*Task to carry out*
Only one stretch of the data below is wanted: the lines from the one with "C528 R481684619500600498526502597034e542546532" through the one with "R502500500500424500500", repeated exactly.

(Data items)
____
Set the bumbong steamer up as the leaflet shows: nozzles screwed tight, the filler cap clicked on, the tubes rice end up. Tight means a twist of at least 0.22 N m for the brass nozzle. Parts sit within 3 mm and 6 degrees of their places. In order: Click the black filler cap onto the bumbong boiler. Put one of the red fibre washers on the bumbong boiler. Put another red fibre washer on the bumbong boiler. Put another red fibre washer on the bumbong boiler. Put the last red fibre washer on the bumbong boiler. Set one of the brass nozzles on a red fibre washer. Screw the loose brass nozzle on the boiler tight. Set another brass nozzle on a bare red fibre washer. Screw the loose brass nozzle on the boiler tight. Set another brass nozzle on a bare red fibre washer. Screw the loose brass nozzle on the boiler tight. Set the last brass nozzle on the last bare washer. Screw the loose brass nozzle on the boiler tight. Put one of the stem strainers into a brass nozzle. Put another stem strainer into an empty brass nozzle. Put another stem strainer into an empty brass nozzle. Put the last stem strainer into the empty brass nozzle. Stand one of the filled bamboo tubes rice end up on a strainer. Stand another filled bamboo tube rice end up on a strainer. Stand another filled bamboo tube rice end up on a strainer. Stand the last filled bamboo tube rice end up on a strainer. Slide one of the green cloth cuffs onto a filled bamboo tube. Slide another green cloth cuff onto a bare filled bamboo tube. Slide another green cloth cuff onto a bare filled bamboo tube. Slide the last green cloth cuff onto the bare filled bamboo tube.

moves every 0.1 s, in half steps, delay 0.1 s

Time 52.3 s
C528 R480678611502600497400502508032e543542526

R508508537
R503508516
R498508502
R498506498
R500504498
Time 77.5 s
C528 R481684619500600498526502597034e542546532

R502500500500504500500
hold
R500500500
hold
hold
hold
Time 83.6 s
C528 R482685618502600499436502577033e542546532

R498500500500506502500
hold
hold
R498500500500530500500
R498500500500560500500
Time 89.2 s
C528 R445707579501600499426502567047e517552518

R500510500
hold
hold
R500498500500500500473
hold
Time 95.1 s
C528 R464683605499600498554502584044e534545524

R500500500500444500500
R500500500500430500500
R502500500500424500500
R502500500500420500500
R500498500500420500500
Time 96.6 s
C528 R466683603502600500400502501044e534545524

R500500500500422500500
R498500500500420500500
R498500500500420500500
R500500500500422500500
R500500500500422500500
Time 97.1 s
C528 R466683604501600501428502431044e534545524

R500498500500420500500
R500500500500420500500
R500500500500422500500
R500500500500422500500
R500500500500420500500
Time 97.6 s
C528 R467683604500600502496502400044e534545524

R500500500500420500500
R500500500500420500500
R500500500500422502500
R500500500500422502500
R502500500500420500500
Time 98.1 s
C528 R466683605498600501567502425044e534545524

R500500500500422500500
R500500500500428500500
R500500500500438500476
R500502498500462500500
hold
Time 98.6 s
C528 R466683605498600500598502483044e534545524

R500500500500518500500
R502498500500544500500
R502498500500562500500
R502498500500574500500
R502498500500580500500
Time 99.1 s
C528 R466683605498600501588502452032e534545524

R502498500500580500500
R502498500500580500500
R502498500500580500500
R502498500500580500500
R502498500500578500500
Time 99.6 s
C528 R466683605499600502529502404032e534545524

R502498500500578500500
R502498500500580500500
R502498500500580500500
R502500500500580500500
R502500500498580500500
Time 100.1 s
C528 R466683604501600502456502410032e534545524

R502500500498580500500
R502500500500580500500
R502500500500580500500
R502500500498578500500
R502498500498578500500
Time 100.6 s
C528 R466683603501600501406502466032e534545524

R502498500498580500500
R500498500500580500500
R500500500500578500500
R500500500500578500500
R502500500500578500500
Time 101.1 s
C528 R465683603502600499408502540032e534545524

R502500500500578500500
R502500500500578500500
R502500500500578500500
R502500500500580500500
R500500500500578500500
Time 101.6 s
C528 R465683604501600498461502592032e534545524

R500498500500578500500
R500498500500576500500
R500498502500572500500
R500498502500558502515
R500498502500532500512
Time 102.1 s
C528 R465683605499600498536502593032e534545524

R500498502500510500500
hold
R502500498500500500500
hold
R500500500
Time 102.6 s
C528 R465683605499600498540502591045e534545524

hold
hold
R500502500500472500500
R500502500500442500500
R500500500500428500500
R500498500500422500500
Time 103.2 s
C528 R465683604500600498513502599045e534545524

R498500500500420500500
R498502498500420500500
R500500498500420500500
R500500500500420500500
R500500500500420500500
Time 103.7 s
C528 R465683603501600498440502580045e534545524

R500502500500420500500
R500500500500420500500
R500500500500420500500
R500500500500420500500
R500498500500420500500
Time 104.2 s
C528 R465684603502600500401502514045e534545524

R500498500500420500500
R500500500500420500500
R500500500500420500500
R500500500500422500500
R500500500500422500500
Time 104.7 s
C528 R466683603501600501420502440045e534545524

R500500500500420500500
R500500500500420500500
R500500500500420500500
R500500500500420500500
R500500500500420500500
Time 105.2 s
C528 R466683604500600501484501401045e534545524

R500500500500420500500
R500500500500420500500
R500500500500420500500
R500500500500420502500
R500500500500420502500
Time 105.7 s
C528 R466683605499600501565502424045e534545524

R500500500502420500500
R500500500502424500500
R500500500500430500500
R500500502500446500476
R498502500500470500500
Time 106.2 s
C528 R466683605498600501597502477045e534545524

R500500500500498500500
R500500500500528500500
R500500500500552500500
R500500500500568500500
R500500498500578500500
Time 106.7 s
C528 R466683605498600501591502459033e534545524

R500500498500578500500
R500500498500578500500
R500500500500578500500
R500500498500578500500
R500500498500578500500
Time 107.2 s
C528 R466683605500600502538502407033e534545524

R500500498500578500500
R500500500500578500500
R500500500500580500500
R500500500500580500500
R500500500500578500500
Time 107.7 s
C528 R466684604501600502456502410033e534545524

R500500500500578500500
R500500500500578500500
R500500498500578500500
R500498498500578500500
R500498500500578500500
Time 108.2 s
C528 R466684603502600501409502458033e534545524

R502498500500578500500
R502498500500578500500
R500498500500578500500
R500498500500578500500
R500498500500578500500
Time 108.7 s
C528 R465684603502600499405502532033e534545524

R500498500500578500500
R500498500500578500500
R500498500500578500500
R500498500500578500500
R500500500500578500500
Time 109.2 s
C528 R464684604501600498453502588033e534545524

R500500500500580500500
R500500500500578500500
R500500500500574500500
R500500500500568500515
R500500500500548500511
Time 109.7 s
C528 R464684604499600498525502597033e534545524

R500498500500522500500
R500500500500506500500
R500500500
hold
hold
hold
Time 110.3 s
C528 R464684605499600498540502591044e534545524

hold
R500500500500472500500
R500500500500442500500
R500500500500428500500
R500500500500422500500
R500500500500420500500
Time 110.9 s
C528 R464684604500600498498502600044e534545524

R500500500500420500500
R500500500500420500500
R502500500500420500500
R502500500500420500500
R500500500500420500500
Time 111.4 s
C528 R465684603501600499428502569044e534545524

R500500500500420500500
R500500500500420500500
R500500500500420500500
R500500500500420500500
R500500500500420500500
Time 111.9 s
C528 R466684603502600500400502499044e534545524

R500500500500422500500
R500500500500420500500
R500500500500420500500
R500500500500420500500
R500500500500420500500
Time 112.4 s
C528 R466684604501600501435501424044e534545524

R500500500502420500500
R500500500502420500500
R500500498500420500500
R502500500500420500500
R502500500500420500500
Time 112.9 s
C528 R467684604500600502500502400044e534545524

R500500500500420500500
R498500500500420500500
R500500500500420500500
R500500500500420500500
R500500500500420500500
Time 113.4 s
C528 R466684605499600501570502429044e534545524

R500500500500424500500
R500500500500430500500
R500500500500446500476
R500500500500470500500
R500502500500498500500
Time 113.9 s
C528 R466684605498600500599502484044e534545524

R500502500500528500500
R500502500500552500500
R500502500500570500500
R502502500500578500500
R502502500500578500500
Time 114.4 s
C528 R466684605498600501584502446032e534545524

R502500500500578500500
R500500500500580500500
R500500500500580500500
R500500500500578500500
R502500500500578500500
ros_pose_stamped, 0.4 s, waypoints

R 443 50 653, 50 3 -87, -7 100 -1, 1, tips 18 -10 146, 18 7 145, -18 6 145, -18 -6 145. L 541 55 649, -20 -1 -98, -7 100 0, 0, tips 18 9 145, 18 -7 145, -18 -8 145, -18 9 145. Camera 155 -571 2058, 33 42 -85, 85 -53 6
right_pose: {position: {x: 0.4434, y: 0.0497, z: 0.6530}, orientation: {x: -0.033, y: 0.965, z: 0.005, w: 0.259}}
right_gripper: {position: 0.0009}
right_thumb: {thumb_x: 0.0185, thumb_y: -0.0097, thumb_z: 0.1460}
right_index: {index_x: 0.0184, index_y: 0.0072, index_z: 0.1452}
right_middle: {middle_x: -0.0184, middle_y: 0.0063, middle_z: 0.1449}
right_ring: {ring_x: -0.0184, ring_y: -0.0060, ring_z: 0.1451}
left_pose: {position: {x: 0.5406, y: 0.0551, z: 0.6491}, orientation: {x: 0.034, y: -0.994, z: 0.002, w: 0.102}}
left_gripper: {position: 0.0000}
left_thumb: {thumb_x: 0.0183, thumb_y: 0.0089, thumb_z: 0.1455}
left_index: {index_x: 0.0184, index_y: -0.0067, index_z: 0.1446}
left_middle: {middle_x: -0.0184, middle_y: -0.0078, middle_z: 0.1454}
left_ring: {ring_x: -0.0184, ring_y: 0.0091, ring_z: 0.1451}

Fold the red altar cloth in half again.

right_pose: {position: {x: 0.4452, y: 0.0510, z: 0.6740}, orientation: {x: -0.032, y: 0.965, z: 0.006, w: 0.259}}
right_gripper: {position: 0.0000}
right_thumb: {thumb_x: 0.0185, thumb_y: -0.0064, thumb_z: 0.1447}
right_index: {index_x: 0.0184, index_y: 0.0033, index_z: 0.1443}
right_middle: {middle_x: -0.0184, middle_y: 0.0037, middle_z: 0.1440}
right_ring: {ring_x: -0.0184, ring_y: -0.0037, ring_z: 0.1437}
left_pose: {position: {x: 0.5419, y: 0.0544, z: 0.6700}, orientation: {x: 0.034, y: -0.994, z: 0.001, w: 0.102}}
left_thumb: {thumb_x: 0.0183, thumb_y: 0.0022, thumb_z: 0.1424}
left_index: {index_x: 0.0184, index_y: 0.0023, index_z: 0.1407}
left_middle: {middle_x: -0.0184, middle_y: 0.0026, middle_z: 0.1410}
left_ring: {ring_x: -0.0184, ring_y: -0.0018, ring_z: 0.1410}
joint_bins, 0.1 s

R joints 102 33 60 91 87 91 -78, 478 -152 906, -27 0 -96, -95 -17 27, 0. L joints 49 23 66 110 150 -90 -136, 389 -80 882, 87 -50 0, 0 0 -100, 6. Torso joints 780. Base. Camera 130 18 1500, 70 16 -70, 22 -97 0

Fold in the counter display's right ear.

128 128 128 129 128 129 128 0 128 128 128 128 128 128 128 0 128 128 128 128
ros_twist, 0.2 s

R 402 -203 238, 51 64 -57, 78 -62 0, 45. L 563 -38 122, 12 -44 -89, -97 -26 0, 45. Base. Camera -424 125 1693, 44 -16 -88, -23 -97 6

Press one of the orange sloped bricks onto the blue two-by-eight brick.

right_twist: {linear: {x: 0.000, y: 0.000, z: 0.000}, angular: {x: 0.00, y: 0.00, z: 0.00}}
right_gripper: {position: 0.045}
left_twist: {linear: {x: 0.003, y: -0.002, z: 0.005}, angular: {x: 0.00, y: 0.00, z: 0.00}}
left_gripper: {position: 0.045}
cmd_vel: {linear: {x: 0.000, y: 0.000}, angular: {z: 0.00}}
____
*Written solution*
C528 R481684619500600498526502597034e542546532

R502500500500504500500
hold
R500500500
hold
hold
hold
Time 83.6 s
C528 R482685618502600499436502577033e542546532

R498500500500506502500
hold
hold
R498500500500530500500
R498500500500560500500
Time 89.2 s
C528 R445707579501600499426502567047e517552518

R500510500
hold
hold
R500498500500500500473
hold
Time 95.1 s
C528 R464683605499600498554502584044e534545524

R500500500500444500500
R500500500500430500500
R502500500500424500500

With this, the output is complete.